Suddenly he understood. ‘How ruined does society imagine you to be?’
He caught the deep frown on her forehead through the gloom. ‘Very. Societal judgement on the moral poverty inherent in prostitution holds a power that is difficult to fight.’
‘But you are trying to?’
She shook her head. ‘I help those without prospects or a place to live and most of these young women see their chosen profession in very different terms than those of wealth and power have a wont to.’
Nathaniel paused, trying to understand exactly what it was she was saying. ‘You condone this activity? I thought you rescued such women.’
‘The Daughters of the Poor encourages financial and social independence. Sometimes the only way of doing that is to make certain that those we aid are safe in their work.’
‘You help them remain on the streets?’
‘As opposed to leaving them in the throes of a fourteen-hour day inside a cold dank sweatshop run by punitive men.’
‘That, I suppose, is another way to look at it.’
‘The ideal of refined and protected ladies who are not only good, but who are to know nothing save for what is good is workable only for the rich, though some might say it is repression with a different face.’
At that he did laugh because he had never had a conversation quite like this with a woman. Such discourse was freeing and he wondered how far she would take her arguments.
‘You are an advocate of sex for pleasure rather than for procreation? A dangerous threat to male authority?’
‘Look around you, Nathaniel. Women, making their way in the world by the use of their bodies, are a highly visible aspect of our society now. The hope of the Daughters of the Poor is to keep them unharmed.’
Her use of his name was soft and familiar and when the carriage lurched to throw Cassandra against him, his arms closed around her in a movement all of their own.
Protected. Like you were not.
The scent of soft knownness was intoxicating, a small familiarity amongst everything that was changing as the carriage hurtled through the darkness of London’s poorer areas.
* * *
Cassandra smiled. Nathaniel had never been a man to step back from risk—she had seen that again and again in France, and now even after a conversation of ideas that he could not have been brought up to believe in, it wasn’t debate he was offering, but comfort.

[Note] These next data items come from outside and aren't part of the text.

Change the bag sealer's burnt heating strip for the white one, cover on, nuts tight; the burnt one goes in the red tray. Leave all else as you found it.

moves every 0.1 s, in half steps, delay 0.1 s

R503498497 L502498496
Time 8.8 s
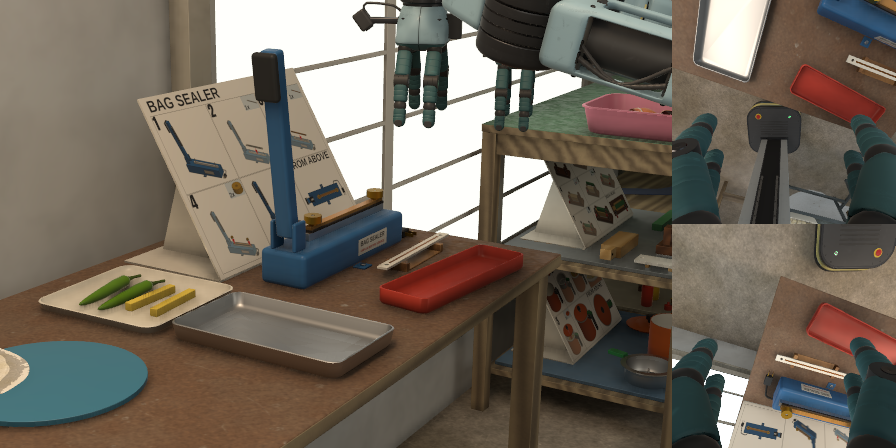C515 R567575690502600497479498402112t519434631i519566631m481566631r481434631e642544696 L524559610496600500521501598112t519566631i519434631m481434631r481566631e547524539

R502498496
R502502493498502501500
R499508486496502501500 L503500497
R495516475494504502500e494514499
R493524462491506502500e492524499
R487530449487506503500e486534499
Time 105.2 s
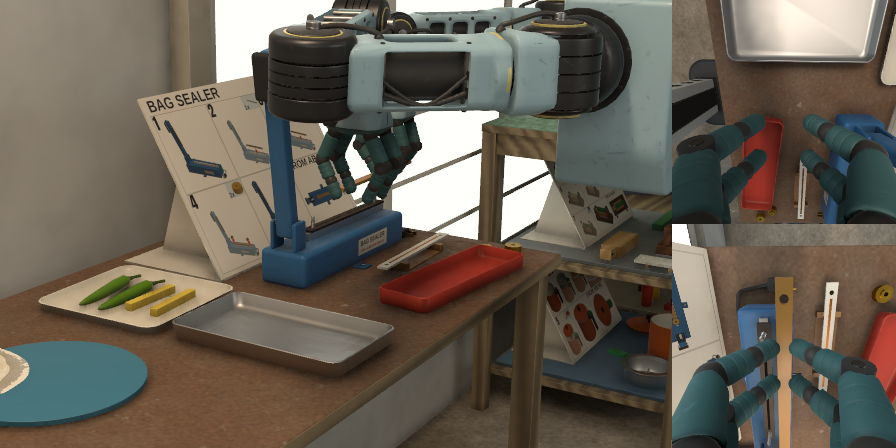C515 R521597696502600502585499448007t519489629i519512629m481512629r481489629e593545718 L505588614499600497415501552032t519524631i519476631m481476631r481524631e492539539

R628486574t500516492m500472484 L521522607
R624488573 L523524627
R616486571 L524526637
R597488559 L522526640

A generous man. A generous lover, too. She sat up and away from him. ‘You did not marry again?’
‘No.’
‘You did not wish to?’
He was silent.
‘I thought you might be dead after Perpignan.’ Cassie tried to keep the terror from her tone.
I went to Paris to look for you, to scour the streets for every face that might have been yours. I stayed there for as long as I could manage it and even as I left I looked back.
‘Lebansart’s men made certain I could not call for help when they dumped me by the river.